Runbooks within Automatron are used to define the health checks to run on target nodes and the actions to perform based on those health checks. This guide is a reference for the various options used when defining a runbook.

Basic Runbook Example

The below example is a basic Runbook that monitors the status of nginx by executing the service nginx status command and restarts nginx if that command is not successful.

name: Verify nginx is running
schedule: "*/5 * * * *"
nodes:
  - "*web*"
checks:
  nginx_is_running:
    # Check if nginx is running
    execute_from: target
    type: cmd
    cmd: service nginx status
actions:
  restart_nginx:
    execute_from: target
    trigger: 2
    frequency: 300
    call_on:
      - WARNING
      - CRITICAL
    type: cmd
    cmd: service nginx restart

The format of a Runbook is written in YAML. This format allows for simple parsing of Runbooks while retaining a human friendly format.
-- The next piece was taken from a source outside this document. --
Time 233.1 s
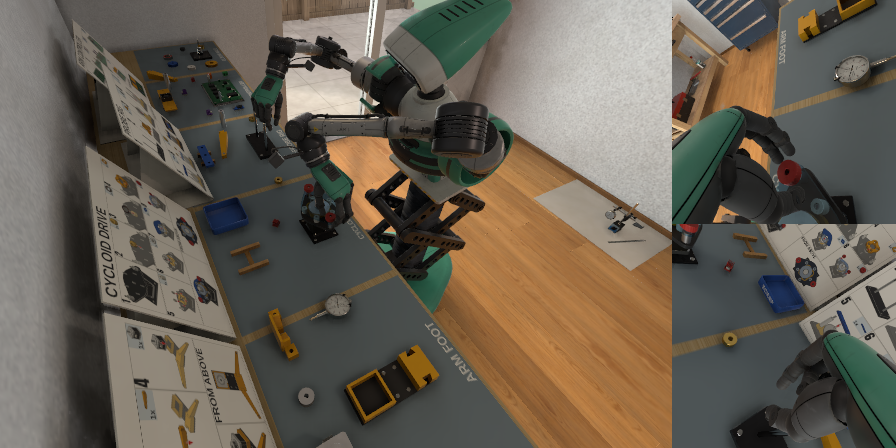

YAML is also a very common configuration language used by many automation tools which should reduce the ramp up time for those who are experienced with other infrastructure automation tools.

Runbook Reference

The below is a detailed reference for the available options within a Runbook. At this moment all fields specified within this reference are required fields.

name

The name field is used to provide an arbitrary name to the Runbook. This field is a required field and must have some value. It is suggested that this value be unique and not re-used by other Runbooks.

schedule

The schedule field is used to provide a cron formatted schedule for health check execution. The specified cron schedule will be used to establish the frequency to execute the health checks defined within the Runbook.

It is also possible to define the schedule in a key/value based format as well as a cron based format.

schedule:
  second: '*/15'
  minute: '*'
  hour: '*'
  day: '*'
  month: '*'
  day_of_week: '*'

For key/value based schedules you may omit fields for default values ('*'); however, cron based schedules requires all 5 columns(* * * * *).

nodes

The nodes field is a YAML list used to specify which target nodes this runbook should be applied to. This list is based on the hostname value of the nodes.

In the example above the value is *web*, since Automatron supports globbing for the nodes field this would mean this runbook is applied to any hosts that have the word "web" in their hostname.

Hostnames are obtained during the target vetting process from the systems itself. If the hostname changes from vetting time to execution time that change will not be reflected in runbook processing.

As previously mentioned this field is a YAML list which allows for multiple values to be added. The example below shows how to add multiple node targets.

nodes:
  - "*web*"
  - "*caching*"

checks

The checks field is a YAML dictionary that contains the health checks to be executed against the specified nodes in the nodes list.

The format of checks is as follows.

checks:
  name_of_check:
    # health check options
  another_check:
    # health check options

The name key for each check is arbitrary and mainly used for logging, however it should be unique within the same Runbook.

Health Check Types

Automatron supports 2 types of health checks; cmd and plugin. The cmd type is used to execute arbitrary shell commands and the plugin type is used to upload and execute an executable.

Depending on the type used, the health check has different required options.

Command Execution

The cmd Check type is used to execute arbitrary shell commands as a health check. The results of this check is determined based on the exit code of the last command executed.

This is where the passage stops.